True story–I once had a student sitter on my list get arrested and sent to federal prison for several months after he jumped a fence at a School of the Americas during a protest (that was before he’d had a chance to work for me). I didn’t have any other prospective sitters that were that colorful, although I did have one young woman who came to work intending to do her Chinese homework while watching my preschooler and toddler (who were both wide awake at the time).
When I had a lot of student sitters in DC, I’d try to give them an opportunity to work for me while I was puttering around at home before having them go solo. I probably should have checked references, but at a highly selective university, the admissions office has done some of that work for you.
“Some of us don’t have the social capital or contacts to find babysitters.”

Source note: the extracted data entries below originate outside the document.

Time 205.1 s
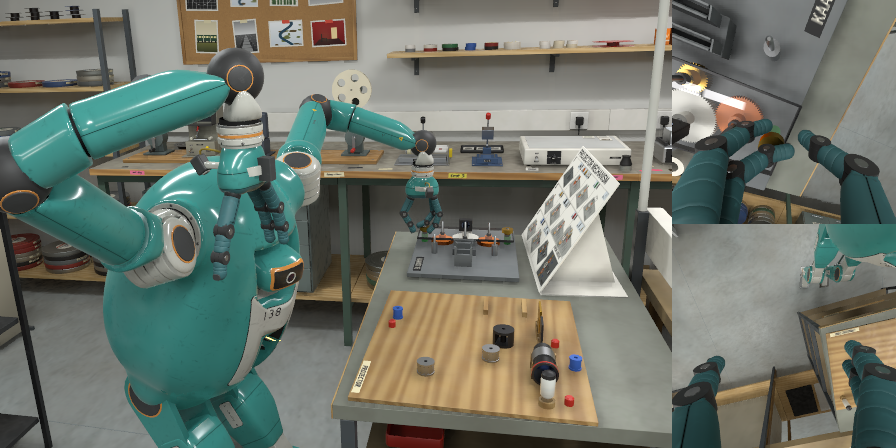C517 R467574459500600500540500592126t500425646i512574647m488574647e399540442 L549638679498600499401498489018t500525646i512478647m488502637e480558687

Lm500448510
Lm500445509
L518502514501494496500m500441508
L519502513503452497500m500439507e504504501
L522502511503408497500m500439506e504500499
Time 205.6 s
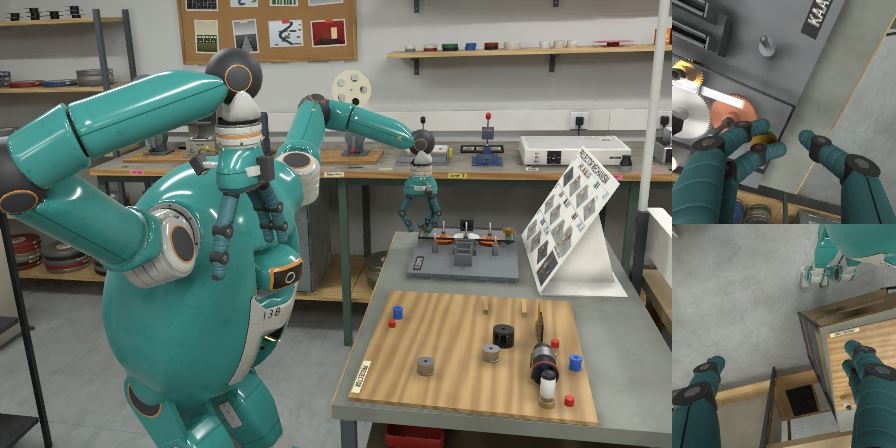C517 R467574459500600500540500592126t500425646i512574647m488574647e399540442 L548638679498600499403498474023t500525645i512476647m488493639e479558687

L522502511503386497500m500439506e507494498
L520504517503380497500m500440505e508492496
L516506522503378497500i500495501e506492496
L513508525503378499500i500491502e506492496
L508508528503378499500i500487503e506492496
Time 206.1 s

Building social capital and making contacts are real work and requires real effort. It’s not a question of having them or not having them. After a number of years of not needing regular sitters, I’m starting to build a list in a new location. My first effort a was to email the secretary at our Catholic student center, mention our bona fides and location, and ask to have my email forwarded to the Catholic Daughters and similar organizations (adjust for personal tastes). The secretary immediately recommended her own high school age daughter and she’s supposed to work for us this weekend. It occurs to me that campus nursing, early childhood education, education, psychology, speech therapy, family life departments and campus autism centers would be very good places to start looking for responsible young people. I’m thinking through this myself, as we will probably need a lot more help ourselves over the next year. My husband has talent-scouted a very bright, responsible student in one of his courses this fall. As soon as grades are posted, I’m going to email her. There’s also a very nice graduate student from my husband’s department who can help in a pinch, but I don’t know if she’d feel comfortable saying no, so I don’t want to overdo asking her. Anyway, this is a work in progress.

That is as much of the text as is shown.